Accusati di aver lasciato morire i cani tra gravi sofferenze, condannati i gestori del canile

Ieri il tribunale monocratico ha condannato i due gestori del canile lager dove morirono 2 cani tra atroci sofferenze a Corinaldo

Foto di repertorio

Cani malati, disidratati, malnutriti, sanguinanti, in condizioni igienico sanitarie critiche e senza alcun riparo da qualsiasi forma di intemperie. Alcuni erano morti. Diky era anche riuscito a farsi adottare da un gruppo di volontari, ma dopo 3 giorni il suo cuore non ce l’ha più fatta perché, come è poi emerso a processo, era malato: “affetto da infezione da piometra, dermatite diffusa, otite bilaterale con pus e sangue, congiuntivite purulenta, secreto purulento della vulva, disidratazione, soffio cardiaco, edema polmonare con probabile utero infetto, ritenzione delle feci” e nessuno lo aveva mai curato.
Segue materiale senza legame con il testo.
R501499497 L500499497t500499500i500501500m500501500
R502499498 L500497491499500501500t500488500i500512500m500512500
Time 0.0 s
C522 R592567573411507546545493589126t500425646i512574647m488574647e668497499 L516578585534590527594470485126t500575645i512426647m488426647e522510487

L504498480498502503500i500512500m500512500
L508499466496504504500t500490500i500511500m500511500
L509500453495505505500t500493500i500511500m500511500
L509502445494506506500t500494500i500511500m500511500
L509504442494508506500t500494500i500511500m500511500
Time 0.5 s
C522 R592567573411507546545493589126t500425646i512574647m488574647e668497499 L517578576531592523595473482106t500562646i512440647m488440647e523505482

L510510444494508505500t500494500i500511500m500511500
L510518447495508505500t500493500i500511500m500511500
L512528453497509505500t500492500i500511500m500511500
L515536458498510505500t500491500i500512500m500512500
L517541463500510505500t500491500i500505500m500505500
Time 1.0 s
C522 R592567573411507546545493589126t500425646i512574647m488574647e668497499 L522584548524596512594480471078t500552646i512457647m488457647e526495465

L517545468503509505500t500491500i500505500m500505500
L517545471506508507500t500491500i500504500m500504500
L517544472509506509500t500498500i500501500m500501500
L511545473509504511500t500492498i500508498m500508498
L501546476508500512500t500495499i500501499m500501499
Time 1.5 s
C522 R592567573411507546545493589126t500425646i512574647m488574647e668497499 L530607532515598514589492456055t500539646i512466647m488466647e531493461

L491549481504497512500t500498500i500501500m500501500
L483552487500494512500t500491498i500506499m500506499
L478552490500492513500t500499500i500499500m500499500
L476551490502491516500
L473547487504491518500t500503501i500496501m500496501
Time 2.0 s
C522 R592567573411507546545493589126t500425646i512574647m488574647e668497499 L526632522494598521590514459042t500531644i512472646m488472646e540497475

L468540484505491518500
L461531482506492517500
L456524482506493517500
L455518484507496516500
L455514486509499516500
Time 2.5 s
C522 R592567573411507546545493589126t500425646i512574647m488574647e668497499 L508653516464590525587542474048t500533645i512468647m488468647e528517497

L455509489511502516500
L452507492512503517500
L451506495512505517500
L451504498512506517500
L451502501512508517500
Gionny, da tempo visibilmente rantolante, era stato lasciato senza cure nel box, al sole e senz'acqua. Nemmeno lui si è salvato dal canile lager di Corinaldo, dove nell’ottobre del 2012 il Nucleo di vigilanza zoofila di Ancona aveva sequestrato tutta la struttura e 67 cani. Ieri, da quell’indagine, si è arrivati alla fine del processo in cui il giudice monocratico Francesca Grassi ha condannato a 9 mesi di reclusione i due gestori: Rossella Schiaroli di 62 anni e Gilberto Giovannelli di 72. Le accuse? Uccisione di animali perché, a prescindere dalle modalità, ne avrebbero deliberatamente provocato la morte. E poi truffa e inadempimento contrattuale, mentre l'abbandono di animale è andato in prescizione.  I due dovranno anche pagare una multa di 210 euro, le spese processuali e un risarcimento danni alle associazioni animaliste che si sono costituite parte civile al processo. All’associazione Tommaso Rossi-6Legambiente Marche, rappresentata dall’avvocato Tommaso Rossi (foto a sinistra), spettano 2mila euro, mentre all’associazione Amici Animali, rappresentata dall’avvocato Giacomo Curzi (foto in basso a destra), andranno 5mila euro. Pena sospesa. 
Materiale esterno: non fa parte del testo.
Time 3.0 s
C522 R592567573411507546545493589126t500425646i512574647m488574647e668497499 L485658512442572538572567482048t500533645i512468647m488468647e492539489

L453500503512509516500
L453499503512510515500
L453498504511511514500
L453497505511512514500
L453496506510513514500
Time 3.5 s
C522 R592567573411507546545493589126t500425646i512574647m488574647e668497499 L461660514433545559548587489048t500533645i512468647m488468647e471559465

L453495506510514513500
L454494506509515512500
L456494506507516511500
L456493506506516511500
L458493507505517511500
Condanna ingiusta per la difesa, curata dall'avvocato Loris Casagrande Montesi, che, dopo la lettura delle motivazioni, ha già annunciato il ricorso in Corte d'Appello. Gli imputati si dichiarano innocenti, respingono ogni accusa e sono pronti a dimostrare come quegli animali siano morti non per un'omissione da parte loro ma per il decorso di malattie gravi, a cui comunque hanno tentato di far fronte. Insomma i cani sono stati curati ma, alla fine sono morti per cause naturali. 
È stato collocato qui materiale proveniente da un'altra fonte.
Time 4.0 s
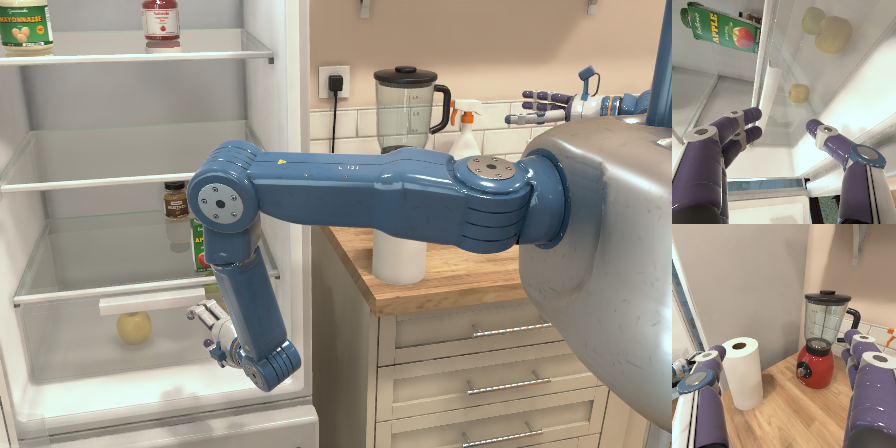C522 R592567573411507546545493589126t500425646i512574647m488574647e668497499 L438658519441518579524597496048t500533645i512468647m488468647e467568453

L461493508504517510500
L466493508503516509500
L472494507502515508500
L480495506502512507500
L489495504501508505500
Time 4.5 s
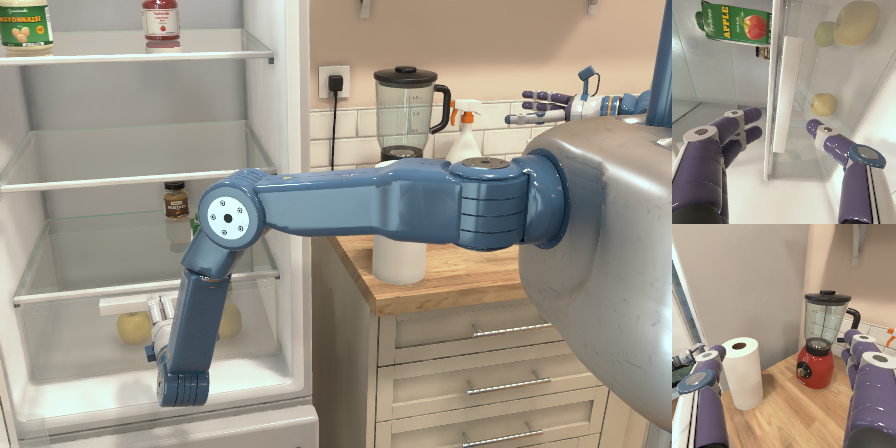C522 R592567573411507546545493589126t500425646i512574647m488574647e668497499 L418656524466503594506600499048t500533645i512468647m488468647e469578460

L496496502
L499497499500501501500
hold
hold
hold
Non è quello che pensano gli inquirenti della Procura di Ancona, i due imputati gestivano il canile come un vero e proprio lager dove nulla si faceva per tenere in modo adeguato le decine di cani presenti nei vari box. Celle dove in alcuni casi non c’erano neppure le cucce, senza che fossero lavati, senza tolettatura e pulizia, sotto la pioggia e la neve d’inverno e il sole cocente d’estate. Abbandonati a se stessi.

Eppure quel canile privato era stato incaricato di occuparsi dei randagi da diversi comuni: non solo Corinaldo, ma anche Castellone di Suasa, Ripe e Fossombrone. Proprio da quest’ultimo comune avevano tentato di ricevere un contributo di adozione di 500 euro, facendo risultare l’adozione del moribondo cane Gionny alla madre quasi 90enne di Giovannelli, qualche giorno prima della morte e senza che il cane lasciasse il canile.